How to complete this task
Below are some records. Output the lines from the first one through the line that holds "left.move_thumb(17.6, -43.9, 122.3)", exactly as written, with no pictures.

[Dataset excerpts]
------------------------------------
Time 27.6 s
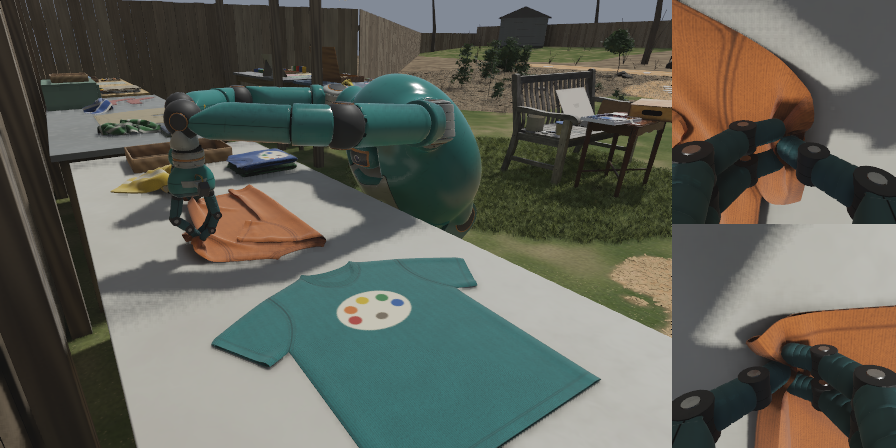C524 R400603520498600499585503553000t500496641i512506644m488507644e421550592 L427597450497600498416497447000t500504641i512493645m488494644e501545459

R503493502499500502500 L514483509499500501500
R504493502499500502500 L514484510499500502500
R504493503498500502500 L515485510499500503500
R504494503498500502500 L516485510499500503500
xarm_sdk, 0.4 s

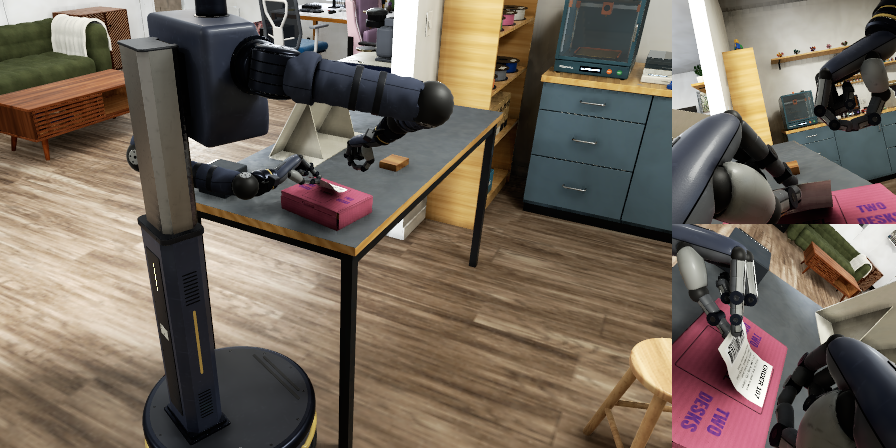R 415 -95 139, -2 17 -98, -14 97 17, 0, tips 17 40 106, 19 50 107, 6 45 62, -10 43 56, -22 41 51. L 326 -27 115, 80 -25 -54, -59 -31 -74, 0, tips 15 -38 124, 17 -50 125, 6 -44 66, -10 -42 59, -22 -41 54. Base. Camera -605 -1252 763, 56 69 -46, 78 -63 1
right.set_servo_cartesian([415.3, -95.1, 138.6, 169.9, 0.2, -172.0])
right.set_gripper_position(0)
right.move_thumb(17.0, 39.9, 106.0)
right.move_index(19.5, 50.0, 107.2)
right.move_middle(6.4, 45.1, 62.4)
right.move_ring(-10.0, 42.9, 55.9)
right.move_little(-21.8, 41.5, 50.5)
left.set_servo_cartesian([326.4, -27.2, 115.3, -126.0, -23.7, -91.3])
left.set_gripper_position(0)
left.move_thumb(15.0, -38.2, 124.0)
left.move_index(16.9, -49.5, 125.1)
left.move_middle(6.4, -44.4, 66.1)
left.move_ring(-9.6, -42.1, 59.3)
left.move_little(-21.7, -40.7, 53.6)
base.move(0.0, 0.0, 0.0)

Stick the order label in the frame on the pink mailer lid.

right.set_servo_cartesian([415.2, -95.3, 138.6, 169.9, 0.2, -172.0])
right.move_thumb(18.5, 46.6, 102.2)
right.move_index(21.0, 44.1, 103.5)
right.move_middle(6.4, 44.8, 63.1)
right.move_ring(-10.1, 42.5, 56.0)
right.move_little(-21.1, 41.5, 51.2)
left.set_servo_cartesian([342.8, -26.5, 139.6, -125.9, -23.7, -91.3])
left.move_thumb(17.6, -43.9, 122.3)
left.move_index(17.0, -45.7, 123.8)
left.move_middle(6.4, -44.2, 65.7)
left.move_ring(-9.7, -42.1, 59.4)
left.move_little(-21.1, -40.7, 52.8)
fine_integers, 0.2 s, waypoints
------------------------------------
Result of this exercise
Time 27.6 s
C524 R400603520498600499585503553000t500496641i512506644m488507644e421550592 L427597450497600498416497447000t500504641i512493645m488494644e501545459

R503493502499500502500 L514483509499500501500
R504493502499500502500 L514484510499500502500
R504493503498500502500 L515485510499500503500
R504494503498500502500 L516485510499500503500
xarm_sdk, 0.4 s

R 415 -95 139, -2 17 -98, -14 97 17, 0, tips 17 40 106, 19 50 107, 6 45 62, -10 43 56, -22 41 51. L 326 -27 115, 80 -25 -54, -59 -31 -74, 0, tips 15 -38 124, 17 -50 125, 6 -44 66, -10 -42 59, -22 -41 54. Base. Camera -605 -1252 763, 56 69 -46, 78 -63 1
right.set_servo_cartesian([415.3, -95.1, 138.6, 169.9, 0.2, -172.0])
right.set_gripper_position(0)
right.move_thumb(17.0, 39.9, 106.0)
right.move_index(19.5, 50.0, 107.2)
right.move_middle(6.4, 45.1, 62.4)
right.move_ring(-10.0, 42.9, 55.9)
right.move_little(-21.8, 41.5, 50.5)
left.set_servo_cartesian([326.4, -27.2, 115.3, -126.0, -23.7, -91.3])
left.set_gripper_position(0)
left.move_thumb(15.0, -38.2, 124.0)
left.move_index(16.9, -49.5, 125.1)
left.move_middle(6.4, -44.4, 66.1)
left.move_ring(-9.6, -42.1, 59.3)
left.move_little(-21.7, -40.7, 53.6)
base.move(0.0, 0.0, 0.0)

Stick the order label in the frame on the pink mailer lid.

right.set_servo_cartesian([415.2, -95.3, 138.6, 169.9, 0.2, -172.0])
right.move_thumb(18.5, 46.6, 102.2)
right.move_index(21.0, 44.1, 103.5)
right.move_middle(6.4, 44.8, 63.1)
right.move_ring(-10.1, 42.5, 56.0)
right.move_little(-21.1, 41.5, 51.2)
left.set_servo_cartesian([342.8, -26.5, 139.6, -125.9, -23.7, -91.3])
left.move_thumb(17.6, -43.9, 122.3)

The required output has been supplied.